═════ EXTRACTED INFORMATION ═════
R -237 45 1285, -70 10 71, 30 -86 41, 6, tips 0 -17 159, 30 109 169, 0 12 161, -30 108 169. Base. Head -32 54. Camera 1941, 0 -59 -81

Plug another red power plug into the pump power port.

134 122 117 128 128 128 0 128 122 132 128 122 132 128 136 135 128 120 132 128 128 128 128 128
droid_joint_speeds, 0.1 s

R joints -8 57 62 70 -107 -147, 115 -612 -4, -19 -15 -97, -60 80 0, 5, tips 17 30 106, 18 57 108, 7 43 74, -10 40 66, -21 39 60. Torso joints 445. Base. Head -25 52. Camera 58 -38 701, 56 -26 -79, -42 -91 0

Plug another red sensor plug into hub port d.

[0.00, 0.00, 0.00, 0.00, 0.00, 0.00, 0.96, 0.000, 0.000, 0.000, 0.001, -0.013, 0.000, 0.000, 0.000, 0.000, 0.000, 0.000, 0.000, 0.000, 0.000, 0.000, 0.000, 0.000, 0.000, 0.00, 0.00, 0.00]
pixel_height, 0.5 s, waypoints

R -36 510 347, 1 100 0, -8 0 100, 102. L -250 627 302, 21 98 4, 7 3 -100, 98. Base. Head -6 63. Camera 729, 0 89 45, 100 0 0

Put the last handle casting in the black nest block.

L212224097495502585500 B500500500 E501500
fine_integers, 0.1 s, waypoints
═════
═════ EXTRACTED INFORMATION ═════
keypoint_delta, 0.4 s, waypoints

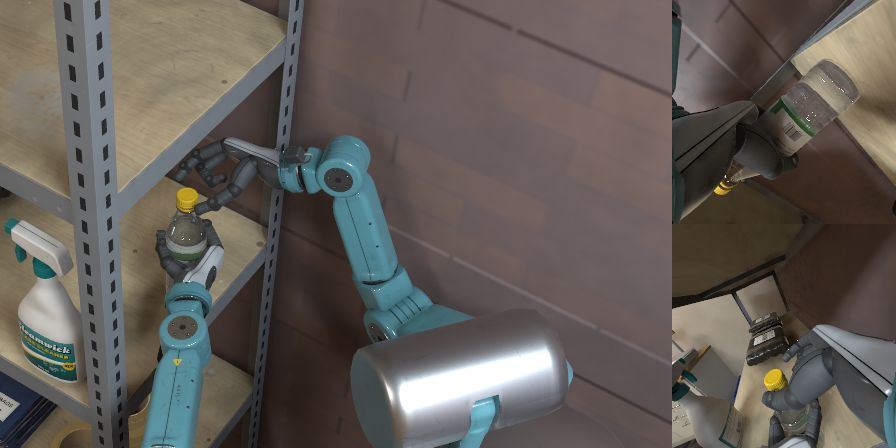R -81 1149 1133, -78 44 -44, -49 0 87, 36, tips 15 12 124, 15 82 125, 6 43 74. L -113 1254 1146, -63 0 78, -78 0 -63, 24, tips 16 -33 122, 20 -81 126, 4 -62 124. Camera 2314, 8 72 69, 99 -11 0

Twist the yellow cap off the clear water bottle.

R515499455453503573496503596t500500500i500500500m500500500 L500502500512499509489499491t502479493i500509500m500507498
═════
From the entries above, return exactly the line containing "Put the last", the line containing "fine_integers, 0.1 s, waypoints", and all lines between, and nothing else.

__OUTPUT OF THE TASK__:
Put the last handle casting in the black nest block.

L212224097495502585500 B500500500 E501500
fine_integers, 0.1 s, waypoints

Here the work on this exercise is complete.